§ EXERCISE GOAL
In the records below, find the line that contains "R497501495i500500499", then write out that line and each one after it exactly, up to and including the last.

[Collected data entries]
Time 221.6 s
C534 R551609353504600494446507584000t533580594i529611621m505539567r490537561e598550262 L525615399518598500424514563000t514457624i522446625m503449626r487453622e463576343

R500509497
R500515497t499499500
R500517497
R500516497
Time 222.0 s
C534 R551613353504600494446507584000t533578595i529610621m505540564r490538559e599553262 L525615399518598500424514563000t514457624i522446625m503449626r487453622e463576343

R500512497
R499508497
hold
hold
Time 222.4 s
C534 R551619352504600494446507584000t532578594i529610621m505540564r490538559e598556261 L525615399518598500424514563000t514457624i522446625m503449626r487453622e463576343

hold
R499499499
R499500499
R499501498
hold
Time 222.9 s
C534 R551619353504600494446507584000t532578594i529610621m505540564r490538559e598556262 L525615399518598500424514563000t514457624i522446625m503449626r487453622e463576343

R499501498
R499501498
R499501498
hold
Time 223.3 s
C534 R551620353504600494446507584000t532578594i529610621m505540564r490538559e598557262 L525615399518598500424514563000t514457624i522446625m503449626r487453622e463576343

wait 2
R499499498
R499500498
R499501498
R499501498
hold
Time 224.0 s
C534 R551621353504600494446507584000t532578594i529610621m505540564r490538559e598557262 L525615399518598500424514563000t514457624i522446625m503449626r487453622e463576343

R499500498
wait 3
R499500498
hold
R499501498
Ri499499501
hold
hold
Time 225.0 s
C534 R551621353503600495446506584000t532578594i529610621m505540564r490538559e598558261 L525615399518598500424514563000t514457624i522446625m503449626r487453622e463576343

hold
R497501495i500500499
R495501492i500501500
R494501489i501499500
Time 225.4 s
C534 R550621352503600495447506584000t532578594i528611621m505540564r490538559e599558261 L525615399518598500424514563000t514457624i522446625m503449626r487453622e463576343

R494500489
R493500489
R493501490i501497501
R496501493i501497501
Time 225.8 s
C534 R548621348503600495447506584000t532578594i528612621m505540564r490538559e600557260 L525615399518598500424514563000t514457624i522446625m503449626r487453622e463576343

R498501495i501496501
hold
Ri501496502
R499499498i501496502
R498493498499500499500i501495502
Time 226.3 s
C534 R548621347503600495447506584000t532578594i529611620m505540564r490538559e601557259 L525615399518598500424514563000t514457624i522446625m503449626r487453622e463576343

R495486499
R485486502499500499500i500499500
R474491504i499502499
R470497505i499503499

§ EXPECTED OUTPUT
R497501495i500500499
R495501492i500501500
R494501489i501499500
Time 225.4 s
C534 R550621352503600495447506584000t532578594i528611621m505540564r490538559e599558261 L525615399518598500424514563000t514457624i522446625m503449626r487453622e463576343

R494500489
R493500489
R493501490i501497501
R496501493i501497501
Time 225.8 s
C534 R548621348503600495447506584000t532578594i528612621m505540564r490538559e600557260 L525615399518598500424514563000t514457624i522446625m503449626r487453622e463576343

R498501495i501496501
hold
Ri501496502
R499499498i501496502
R498493498499500499500i501495502
Time 226.3 s
C534 R548621347503600495447506584000t532578594i529611620m505540564r490538559e601557259 L525615399518598500424514563000t514457624i522446625m503449626r487453622e463576343

R495486499
R485486502499500499500i500499500
R474491504i499502499
R470497505i499503499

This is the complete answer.